Nos mares corporativos, o que mais tem são ondas de todo tipo e tamanho. Onde há farol, a luz ilumina criativas propostas de valor, experiências significantes, comunicação transmídia e muita storytelling.

Em paralelo às novas realidades dos mercados, preço e qualidade, por longo tempo, têm polarizado as escolhas e as estratégias orientadas para criar mercados, fechar negócios, perenizar as operações.

Podem não ser mais como eram, mas permanecem como varáveis relevantes de produtos e serviços produzidos e consumidos, seja no ambiente físico seja no virtual.

A via do preço tem um traçado direto em três pistas: uso racional de insumos, gestão paranoica de custos, margens espartanas. Não é fácil, mas é lógico: criando na origem percepção de preço baixo, na ponta a percepção seria de valor alto.

É a lógica do volume, em detrimento da margem. Um ganho pequeno por unidade, um ganho expressivo na quantidade produzida.
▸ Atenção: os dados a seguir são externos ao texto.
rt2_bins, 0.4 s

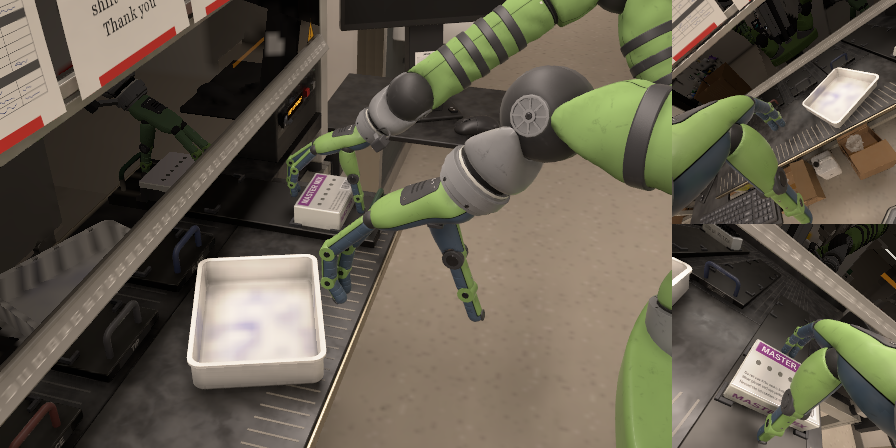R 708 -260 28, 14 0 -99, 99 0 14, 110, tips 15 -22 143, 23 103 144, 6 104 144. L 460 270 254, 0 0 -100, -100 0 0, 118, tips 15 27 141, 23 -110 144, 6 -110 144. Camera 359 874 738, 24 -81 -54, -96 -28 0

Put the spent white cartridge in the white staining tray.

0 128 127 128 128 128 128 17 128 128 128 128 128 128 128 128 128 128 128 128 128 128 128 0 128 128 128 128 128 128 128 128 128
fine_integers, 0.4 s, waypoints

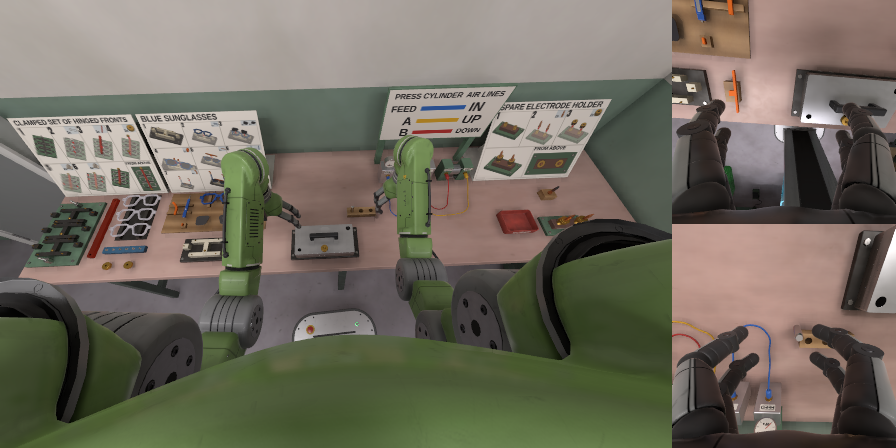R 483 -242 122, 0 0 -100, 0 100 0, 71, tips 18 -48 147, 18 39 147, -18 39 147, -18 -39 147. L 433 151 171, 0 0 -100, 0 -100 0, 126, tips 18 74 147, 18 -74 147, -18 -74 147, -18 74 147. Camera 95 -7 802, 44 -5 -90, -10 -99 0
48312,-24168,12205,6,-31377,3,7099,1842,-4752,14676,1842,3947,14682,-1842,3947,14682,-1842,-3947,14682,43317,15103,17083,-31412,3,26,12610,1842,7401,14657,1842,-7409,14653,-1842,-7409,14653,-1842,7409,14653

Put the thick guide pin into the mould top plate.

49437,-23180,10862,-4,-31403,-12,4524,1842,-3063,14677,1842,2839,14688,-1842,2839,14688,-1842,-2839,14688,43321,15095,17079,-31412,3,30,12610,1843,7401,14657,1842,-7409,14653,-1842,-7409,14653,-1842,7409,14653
O problema é quando intenção não casa com execução. Um pequeno atalho ou deslize, já basta para desequilibrar a equação de valor. O preço pode ser nominalmente atrativo, mas o produto ofertado será percebido com valor inferior.

No arredondado mundo dos negócios, a via da qualidade naturalmente se posiciona na direção oposta. Seu código se baseia em diferenciação, customização, valor agregado.

Também aqui se depende de boa gestão de insumos, custos e processos, mas o norte do negócio é a percepção de valor agregado na origem e no destino. Qualidade superior na concepção, no produto finalizado, na experiência de compra, no prazer de consumo.

Volume faz parte do tempero na opção por qualidade, mas quem comanda o sabor do prato é a margem unitária. Subdimensionar um ou sobrevalorizar outra afeta o delicado equilíbrio que une variáveis complementares.

Mercados não são unidimensionais. Há tanta pluralidade de interesses e necessidades quanta variação de renda e de poder de compra. O que decide?

Preço tende a ser vital se o número de potenciais interessados é expressivo, mas a renda discricionária limitada. Qualidade fará a diferença em mercados de menor amplitude, porém com alto poder de compra.

Preço e qualidade não são excludentes, mas complementares. O desafio é criar, integrar e gerenciar as várias nuances que os mercados propiciam e os clientes esperam, entregando valor através do equilíbrio entre preço, qualidade e experiência de consumo.